Son dönemlerde ölen veya kazaya kurban giden devlet ve siyaset adamlarıyla ilgili müthiş iddialar ortaya atılıyor.
Özal'ın ölümüyle başladı bu moda.
İddia odur ki Özal aslında öldürüldü.
Nerden biliyorsunuz diye sorulduğu vakit, iddia sahiplerinin söylediği şu: Hastaneye geç götürüldü, ayrıca otopsi yapılmadı.
Bu ailesinin ortaya attığı bir iddia idi. Özal ailesinin geride kalanlarının gündemde kalabilmek için bu tür çıkışlar yaptığı herkesin bildiği bir şey.
Bugün Özal'ın öldürülüp öldürülmediğini tartışıyoruz; tam 19 yıl sonra.
2009 yılında Muhsin Yazıcıoğlu'nun öldüğü kazadan da bir suikast paranoyası ürettik sonunda.
***
Ben açıkça belirteyim, ne Özal'ın ne de Yazıcıoğlu'nun ölümünde bir karışık durum görmedim ve görmüyorum.
Özal'ın ölümünden hemen önce yaptığı Türkistan gezisinde çok fazla et yemeği yediğini yanında bulunan herkes söyledi.
Daha önce kalp ve prostat gibi ağır ameliyatlar geçirmiş ve her zaman kilo sorunu olmuş bir insandı Özal.
Hayatının en etkili ve aktif dönemlerinde öldürülmemiş olan Özal, siyaset ve devlet hayatından pasifize edildiği bir dönemde niçin öldürülsün?
Bu iddiaları dile getirenlerin önce bu soruya cevap vermesi gerekmez mi?
Rahmetli Yazıcıoğlu için de aynı şeyleri düşünüyorum.
Birileri Yazıcıoğlu'nu ortadan kaldırmak isteseydi bunu 28 Şubat'ta yapardı.
Siz Yazıcıoğlu'nu uyduruk bir helikoptere bindirin, bozuk havada uçurun, sonra da bu elim kaza olunca, işin içinde bir bit yeniği arayın!..
Bunları doğru bulmuyorum, bu görüşlerimi de çok sevdiğim BBP yöneticilerine söyledim.

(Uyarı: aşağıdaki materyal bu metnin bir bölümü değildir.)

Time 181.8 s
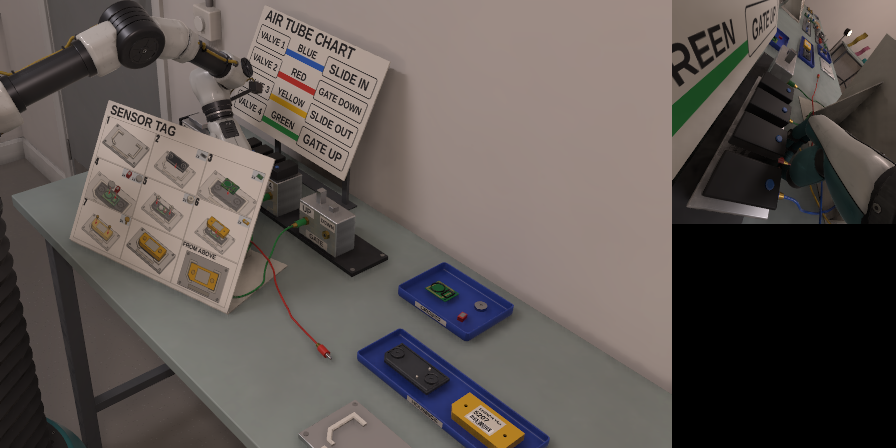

Onların bu tür kuşkular duyması haklı; bu meseleyi canlı tutmaları siyasi pozisyonları bakımından gerekli olabilir ama yargının bu işi ele alış tarzı ve koparılan gürültü bana çok tuhaf geliyor.
***
Bu arada Cumhurbaşkanının DDK'yı devreye sokması da şüphesiz, olayları vuzuha kavuşturmadı, tam aksine, paranoyalara derinlik kazandırdı.
DDK yüzlerce sayfa rapor yazıyor, sonuçta "Özal zehirlenmiş olabilir" notunu düşüyor.
Hadi bakalım ne olacak şimdi?
Müfettiş kökenli ağabeylerimiz teşhisi koydular, 19 sene sonra çıkın işin içinden.
Yazıcıoğlu kazasında da aynı şeyi yaptılar ve onların yüzünden 3 masum bilirkişi hapse girdi, geçen ay da salıverildiler.
Bu insanların her ölümün ardında karışık işler arama çabasını gördükçe bu çabaların Allah'ın gücüne gideceğini düşünüyorum.
Sanki "ecel" diye, "kader" diye bir kavram yok bizim kültürümüzde.
Nitekim bu paranoyalar insanların olaylara bakış tarzını değiştirdi. Daha geçen hafta ülkemizin ciddi gazetelerinden birisi, aslında Atatürk'ün vadesi ile ölmediğini, bir suikasta kurban gittiğini yazdı.
Bütün internet siteleri de bunu yaydı durdu.
İnsanlarımızın akıl sağlığını bozan bu tür paranoyaları çok yanlış buluyorum.
Bir takım devlet kuruluşlarının bu işlere bu biçimde karışmasını da ayrıca talihsizlik olarak nitelendiriyorum.